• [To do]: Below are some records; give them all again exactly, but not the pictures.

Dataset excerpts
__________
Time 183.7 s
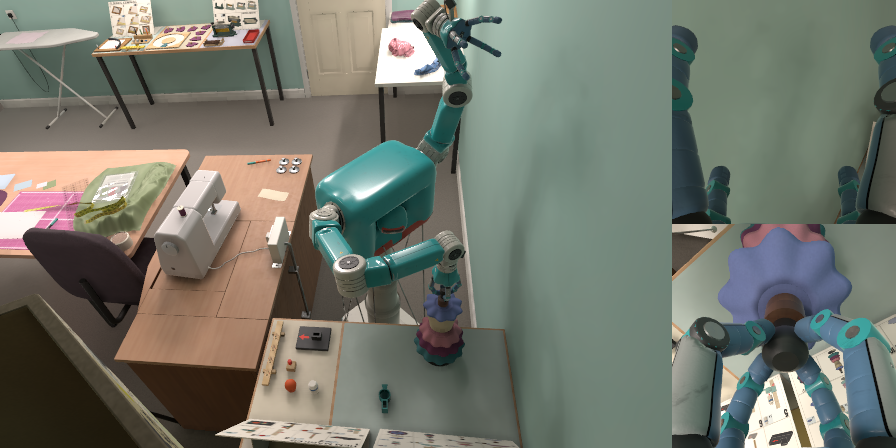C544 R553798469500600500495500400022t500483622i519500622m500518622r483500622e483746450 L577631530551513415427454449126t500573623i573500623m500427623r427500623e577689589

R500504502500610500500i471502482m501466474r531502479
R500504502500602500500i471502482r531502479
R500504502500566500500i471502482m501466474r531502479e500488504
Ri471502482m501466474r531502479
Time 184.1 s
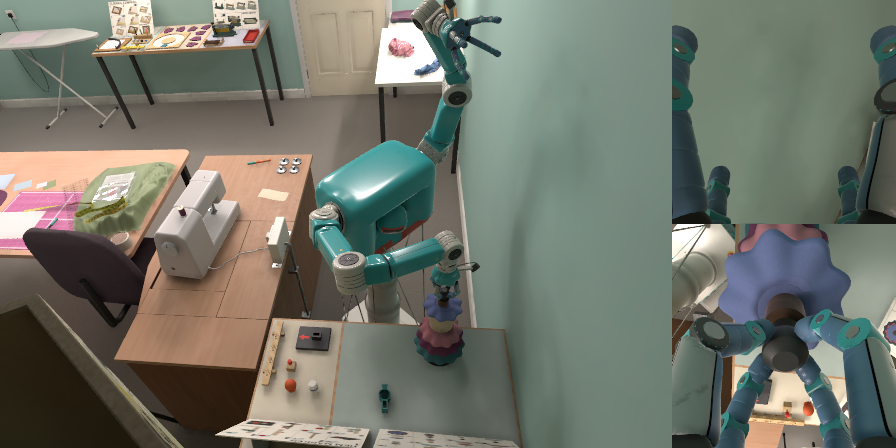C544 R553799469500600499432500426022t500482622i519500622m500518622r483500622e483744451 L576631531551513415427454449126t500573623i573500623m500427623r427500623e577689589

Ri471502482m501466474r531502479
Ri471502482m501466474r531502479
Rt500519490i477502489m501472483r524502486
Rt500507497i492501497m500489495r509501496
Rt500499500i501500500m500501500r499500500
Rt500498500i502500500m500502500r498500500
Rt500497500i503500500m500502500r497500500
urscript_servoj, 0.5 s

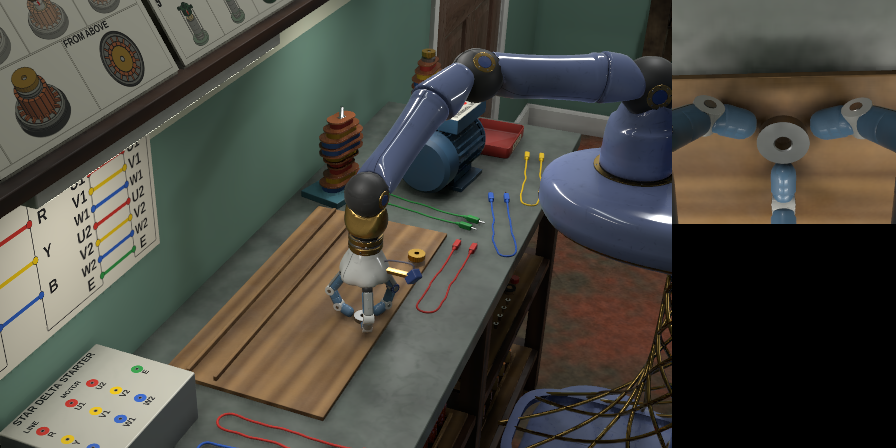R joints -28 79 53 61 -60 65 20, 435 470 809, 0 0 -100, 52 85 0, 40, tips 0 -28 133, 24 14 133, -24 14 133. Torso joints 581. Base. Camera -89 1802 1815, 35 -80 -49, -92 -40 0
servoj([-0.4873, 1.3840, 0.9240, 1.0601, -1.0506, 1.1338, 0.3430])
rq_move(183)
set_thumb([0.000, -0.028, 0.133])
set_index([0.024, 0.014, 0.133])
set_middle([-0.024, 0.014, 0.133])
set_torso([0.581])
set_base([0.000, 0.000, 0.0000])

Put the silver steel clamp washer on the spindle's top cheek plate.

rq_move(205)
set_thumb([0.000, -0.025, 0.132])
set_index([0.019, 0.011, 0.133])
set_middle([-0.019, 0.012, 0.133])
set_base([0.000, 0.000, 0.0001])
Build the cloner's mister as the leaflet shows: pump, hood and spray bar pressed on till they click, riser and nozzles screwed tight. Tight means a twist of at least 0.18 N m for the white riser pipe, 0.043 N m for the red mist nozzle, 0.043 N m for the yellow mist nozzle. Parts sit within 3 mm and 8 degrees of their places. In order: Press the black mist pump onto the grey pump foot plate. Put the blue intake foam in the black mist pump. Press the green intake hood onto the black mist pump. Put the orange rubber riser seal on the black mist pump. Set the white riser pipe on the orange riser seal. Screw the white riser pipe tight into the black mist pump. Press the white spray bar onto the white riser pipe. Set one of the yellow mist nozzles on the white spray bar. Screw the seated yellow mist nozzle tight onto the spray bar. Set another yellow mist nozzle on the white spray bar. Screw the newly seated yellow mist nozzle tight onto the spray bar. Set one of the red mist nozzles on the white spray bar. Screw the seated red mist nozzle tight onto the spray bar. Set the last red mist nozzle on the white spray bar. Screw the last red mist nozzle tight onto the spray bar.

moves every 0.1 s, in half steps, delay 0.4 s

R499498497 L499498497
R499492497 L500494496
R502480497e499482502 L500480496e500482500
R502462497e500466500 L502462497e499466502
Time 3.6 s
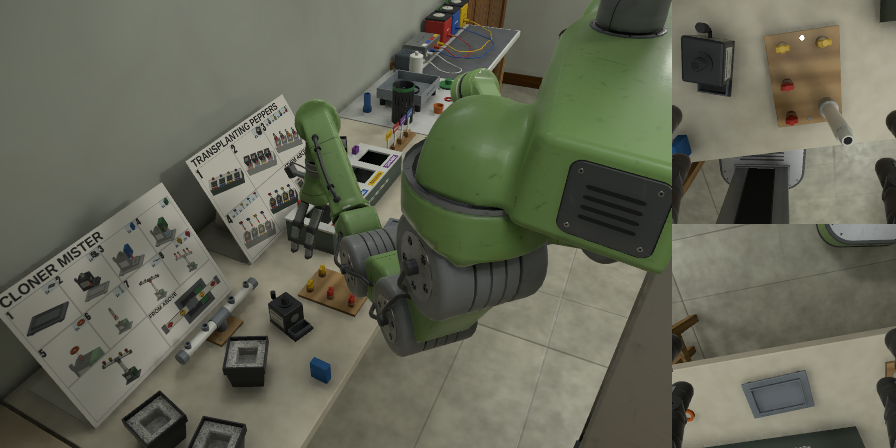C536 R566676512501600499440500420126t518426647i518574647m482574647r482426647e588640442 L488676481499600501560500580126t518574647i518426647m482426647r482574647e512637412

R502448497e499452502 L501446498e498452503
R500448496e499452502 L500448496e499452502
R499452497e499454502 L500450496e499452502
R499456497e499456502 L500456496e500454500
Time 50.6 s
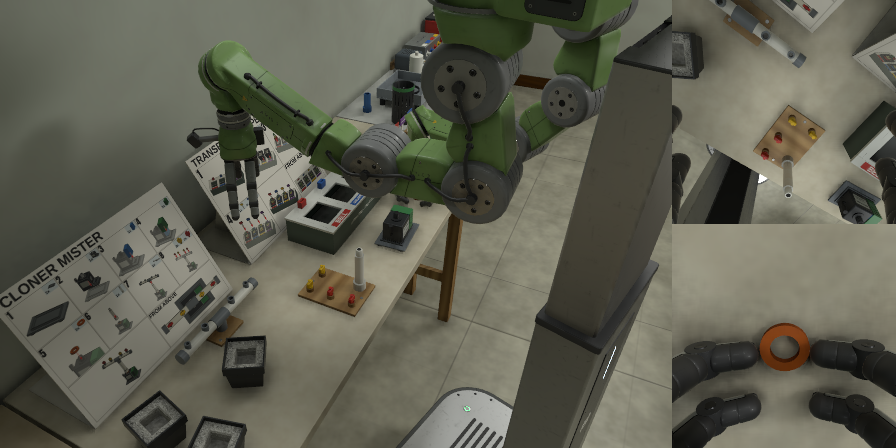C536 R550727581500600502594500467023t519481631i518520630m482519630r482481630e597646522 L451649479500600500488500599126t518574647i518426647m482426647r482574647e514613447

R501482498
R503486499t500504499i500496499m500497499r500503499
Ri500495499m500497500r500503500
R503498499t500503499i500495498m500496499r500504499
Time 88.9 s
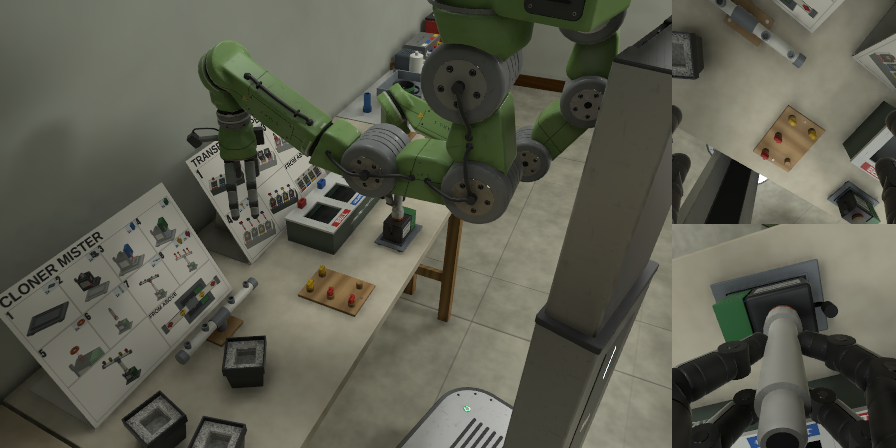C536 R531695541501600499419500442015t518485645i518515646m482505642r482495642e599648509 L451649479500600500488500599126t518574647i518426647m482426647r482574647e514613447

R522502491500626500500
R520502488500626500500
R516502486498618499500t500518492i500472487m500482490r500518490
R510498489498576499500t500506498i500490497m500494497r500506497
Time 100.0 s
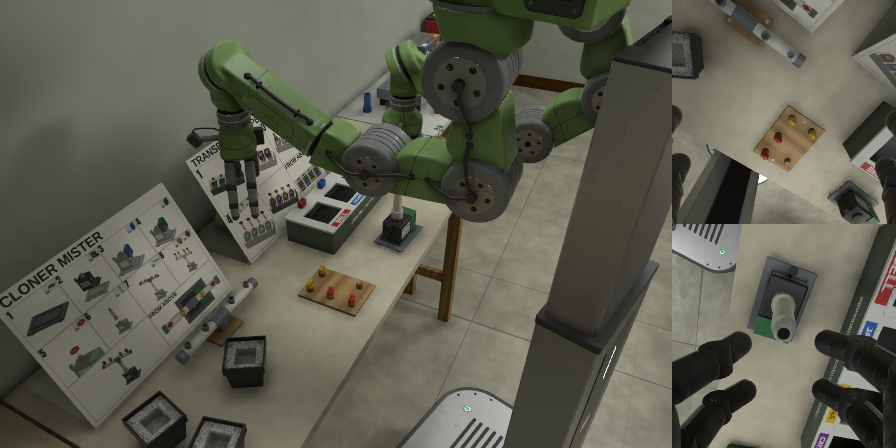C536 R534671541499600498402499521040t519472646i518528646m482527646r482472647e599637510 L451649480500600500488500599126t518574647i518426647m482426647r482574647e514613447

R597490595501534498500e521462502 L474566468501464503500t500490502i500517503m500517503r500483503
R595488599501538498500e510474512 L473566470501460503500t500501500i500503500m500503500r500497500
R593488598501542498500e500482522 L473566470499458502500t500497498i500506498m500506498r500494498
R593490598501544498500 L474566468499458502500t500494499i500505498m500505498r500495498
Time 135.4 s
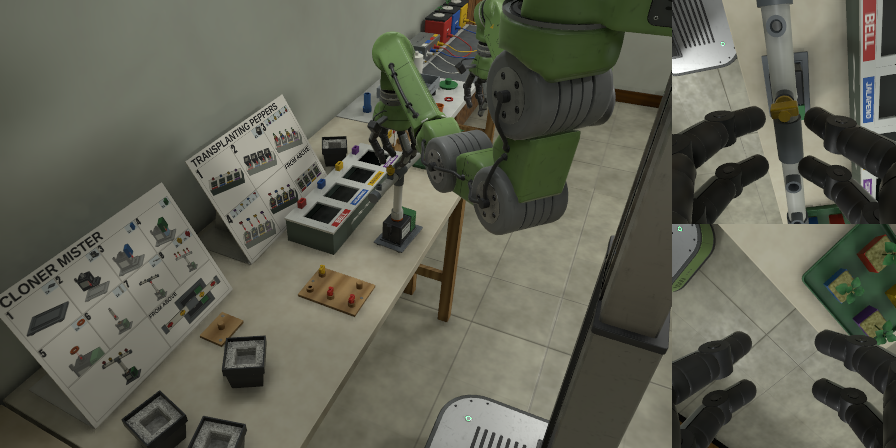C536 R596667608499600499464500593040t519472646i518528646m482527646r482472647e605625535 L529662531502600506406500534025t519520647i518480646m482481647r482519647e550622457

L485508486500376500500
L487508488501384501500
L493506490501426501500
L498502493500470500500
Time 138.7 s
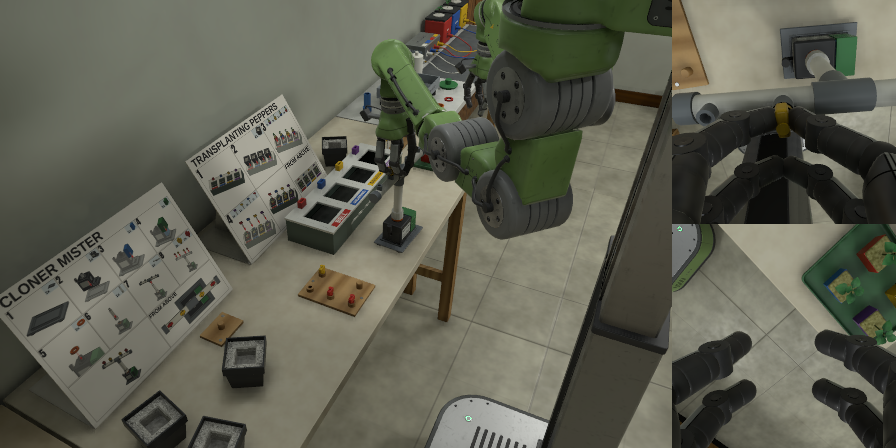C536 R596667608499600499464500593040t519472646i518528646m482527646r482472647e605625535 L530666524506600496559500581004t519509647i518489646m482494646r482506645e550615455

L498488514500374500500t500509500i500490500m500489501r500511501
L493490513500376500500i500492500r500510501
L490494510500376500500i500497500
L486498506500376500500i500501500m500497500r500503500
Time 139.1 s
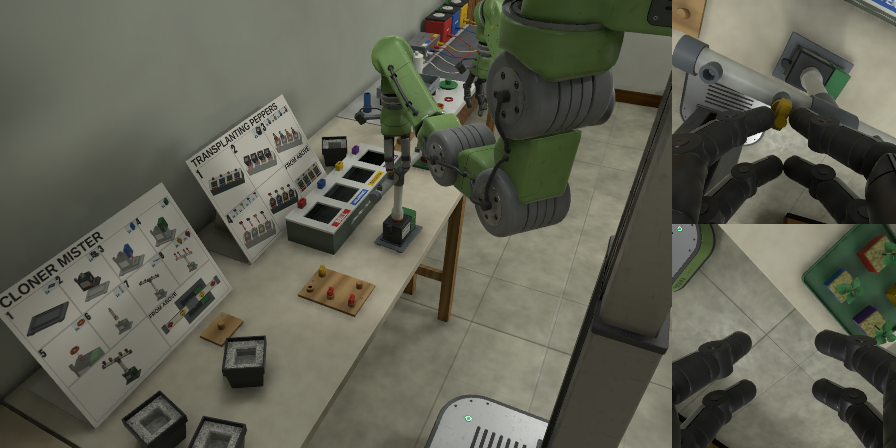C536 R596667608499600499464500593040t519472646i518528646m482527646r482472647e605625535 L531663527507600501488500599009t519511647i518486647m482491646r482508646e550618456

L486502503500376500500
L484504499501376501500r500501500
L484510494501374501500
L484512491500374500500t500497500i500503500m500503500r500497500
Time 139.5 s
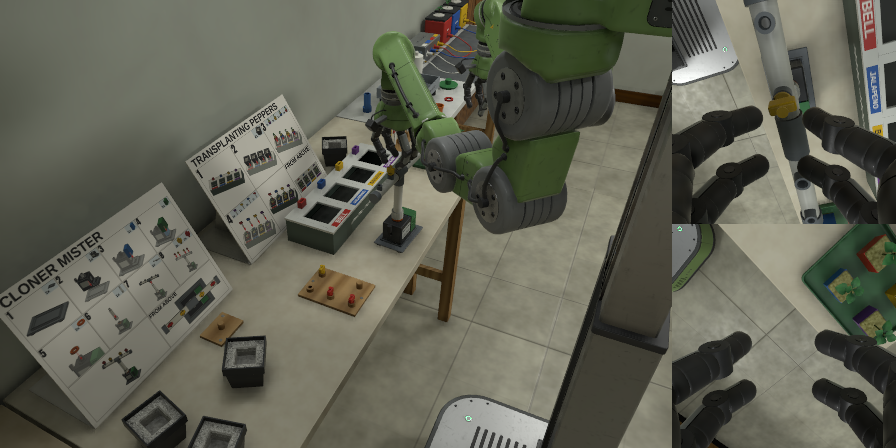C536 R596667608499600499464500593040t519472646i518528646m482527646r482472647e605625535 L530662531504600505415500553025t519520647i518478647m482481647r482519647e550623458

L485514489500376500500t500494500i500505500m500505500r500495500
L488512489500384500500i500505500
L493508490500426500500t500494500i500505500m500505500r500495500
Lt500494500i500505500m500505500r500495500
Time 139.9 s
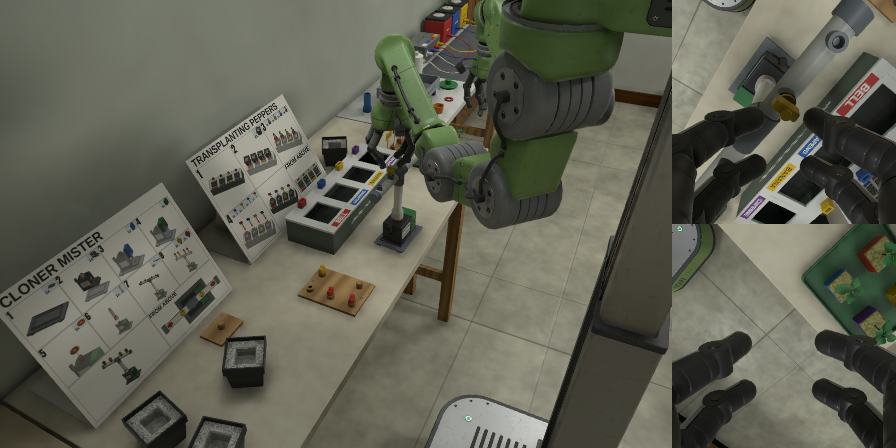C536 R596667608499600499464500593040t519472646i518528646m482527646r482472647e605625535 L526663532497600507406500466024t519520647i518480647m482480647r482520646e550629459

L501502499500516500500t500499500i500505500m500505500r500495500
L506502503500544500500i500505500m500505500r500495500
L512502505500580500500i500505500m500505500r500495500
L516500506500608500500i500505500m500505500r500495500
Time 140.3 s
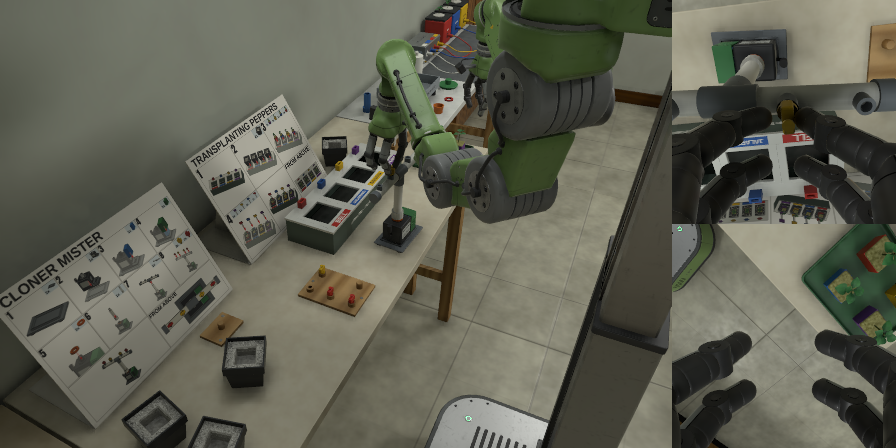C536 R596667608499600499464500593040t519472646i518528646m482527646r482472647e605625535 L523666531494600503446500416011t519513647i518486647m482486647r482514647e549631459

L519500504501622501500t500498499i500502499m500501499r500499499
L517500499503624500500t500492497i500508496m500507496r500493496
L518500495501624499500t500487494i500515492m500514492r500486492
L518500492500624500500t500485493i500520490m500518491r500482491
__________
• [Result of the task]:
Time 183.7 s
C544 R553798469500600500495500400022t500483622i519500622m500518622r483500622e483746450 L577631530551513415427454449126t500573623i573500623m500427623r427500623e577689589

R500504502500610500500i471502482m501466474r531502479
R500504502500602500500i471502482r531502479
R500504502500566500500i471502482m501466474r531502479e500488504
Ri471502482m501466474r531502479
Time 184.1 s
C544 R553799469500600499432500426022t500482622i519500622m500518622r483500622e483744451 L576631531551513415427454449126t500573623i573500623m500427623r427500623e577689589

Ri471502482m501466474r531502479
Ri471502482m501466474r531502479
Rt500519490i477502489m501472483r524502486
Rt500507497i492501497m500489495r509501496
Rt500499500i501500500m500501500r499500500
Rt500498500i502500500m500502500r498500500
Rt500497500i503500500m500502500r497500500
urscript_servoj, 0.5 s

R joints -28 79 53 61 -60 65 20, 435 470 809, 0 0 -100, 52 85 0, 40, tips 0 -28 133, 24 14 133, -24 14 133. Torso joints 581. Base. Camera -89 1802 1815, 35 -80 -49, -92 -40 0
servoj([-0.4873, 1.3840, 0.9240, 1.0601, -1.0506, 1.1338, 0.3430])
rq_move(183)
set_thumb([0.000, -0.028, 0.133])
set_index([0.024, 0.014, 0.133])
set_middle([-0.024, 0.014, 0.133])
set_torso([0.581])
set_base([0.000, 0.000, 0.0000])

Put the silver steel clamp washer on the spindle's top cheek plate.

rq_move(205)
set_thumb([0.000, -0.025, 0.132])
set_index([0.019, 0.011, 0.133])
set_middle([-0.019, 0.012, 0.133])
set_base([0.000, 0.000, 0.0001])
Build the cloner's mister as the leaflet shows: pump, hood and spray bar pressed on till they click, riser and nozzles screwed tight. Tight means a twist of at least 0.18 N m for the white riser pipe, 0.043 N m for the red mist nozzle, 0.043 N m for the yellow mist nozzle. Parts sit within 3 mm and 8 degrees of their places. In order: Press the black mist pump onto the grey pump foot plate. Put the blue intake foam in the black mist pump. Press the green intake hood onto the black mist pump. Put the orange rubber riser seal on the black mist pump. Set the white riser pipe on the orange riser seal. Screw the white riser pipe tight into the black mist pump. Press the white spray bar onto the white riser pipe. Set one of the yellow mist nozzles on the white spray bar. Screw the seated yellow mist nozzle tight onto the spray bar. Set another yellow mist nozzle on the white spray bar. Screw the newly seated yellow mist nozzle tight onto the spray bar. Set one of the red mist nozzles on the white spray bar. Screw the seated red mist nozzle tight onto the spray bar. Set the last red mist nozzle on the white spray bar. Screw the last red mist nozzle tight onto the spray bar.

moves every 0.1 s, in half steps, delay 0.4 s

R499498497 L499498497
R499492497 L500494496
R502480497e499482502 L500480496e500482500
R502462497e500466500 L502462497e499466502
Time 3.6 s
C536 R566676512501600499440500420126t518426647i518574647m482574647r482426647e588640442 L488676481499600501560500580126t518574647i518426647m482426647r482574647e512637412

R502448497e499452502 L501446498e498452503
R500448496e499452502 L500448496e499452502
R499452497e499454502 L500450496e499452502
R499456497e499456502 L500456496e500454500
Time 50.6 s
C536 R550727581500600502594500467023t519481631i518520630m482519630r482481630e597646522 L451649479500600500488500599126t518574647i518426647m482426647r482574647e514613447

R501482498
R503486499t500504499i500496499m500497499r500503499
Ri500495499m500497500r500503500
R503498499t500503499i500495498m500496499r500504499
Time 88.9 s
C536 R531695541501600499419500442015t518485645i518515646m482505642r482495642e599648509 L451649479500600500488500599126t518574647i518426647m482426647r482574647e514613447

R522502491500626500500
R520502488500626500500
R516502486498618499500t500518492i500472487m500482490r500518490
R510498489498576499500t500506498i500490497m500494497r500506497
Time 100.0 s
C536 R534671541499600498402499521040t519472646i518528646m482527646r482472647e599637510 L451649480500600500488500599126t518574647i518426647m482426647r482574647e514613447

R597490595501534498500e521462502 L474566468501464503500t500490502i500517503m500517503r500483503
R595488599501538498500e510474512 L473566470501460503500t500501500i500503500m500503500r500497500
R593488598501542498500e500482522 L473566470499458502500t500497498i500506498m500506498r500494498
R593490598501544498500 L474566468499458502500t500494499i500505498m500505498r500495498
Time 135.4 s
C536 R596667608499600499464500593040t519472646i518528646m482527646r482472647e605625535 L529662531502600506406500534025t519520647i518480646m482481647r482519647e550622457

L485508486500376500500
L487508488501384501500
L493506490501426501500
L498502493500470500500
Time 138.7 s
C536 R596667608499600499464500593040t519472646i518528646m482527646r482472647e605625535 L530666524506600496559500581004t519509647i518489646m482494646r482506645e550615455

L498488514500374500500t500509500i500490500m500489501r500511501
L493490513500376500500i500492500r500510501
L490494510500376500500i500497500
L486498506500376500500i500501500m500497500r500503500
Time 139.1 s
C536 R596667608499600499464500593040t519472646i518528646m482527646r482472647e605625535 L531663527507600501488500599009t519511647i518486647m482491646r482508646e550618456

L486502503500376500500
L484504499501376501500r500501500
L484510494501374501500
L484512491500374500500t500497500i500503500m500503500r500497500
Time 139.5 s
C536 R596667608499600499464500593040t519472646i518528646m482527646r482472647e605625535 L530662531504600505415500553025t519520647i518478647m482481647r482519647e550623458

L485514489500376500500t500494500i500505500m500505500r500495500
L488512489500384500500i500505500
L493508490500426500500t500494500i500505500m500505500r500495500
Lt500494500i500505500m500505500r500495500
Time 139.9 s
C536 R596667608499600499464500593040t519472646i518528646m482527646r482472647e605625535 L526663532497600507406500466024t519520647i518480647m482480647r482520646e550629459

L501502499500516500500t500499500i500505500m500505500r500495500
L506502503500544500500i500505500m500505500r500495500
L512502505500580500500i500505500m500505500r500495500
L516500506500608500500i500505500m500505500r500495500
Time 140.3 s
C536 R596667608499600499464500593040t519472646i518528646m482527646r482472647e605625535 L523666531494600503446500416011t519513647i518486647m482486647r482514647e549631459

L519500504501622501500t500498499i500502499m500501499r500499499
L517500499503624500500t500492497i500508496m500507496r500493496
L518500495501624499500t500487494i500515492m500514492r500486492
L518500492500624500500t500485493i500520490m500518491r500482491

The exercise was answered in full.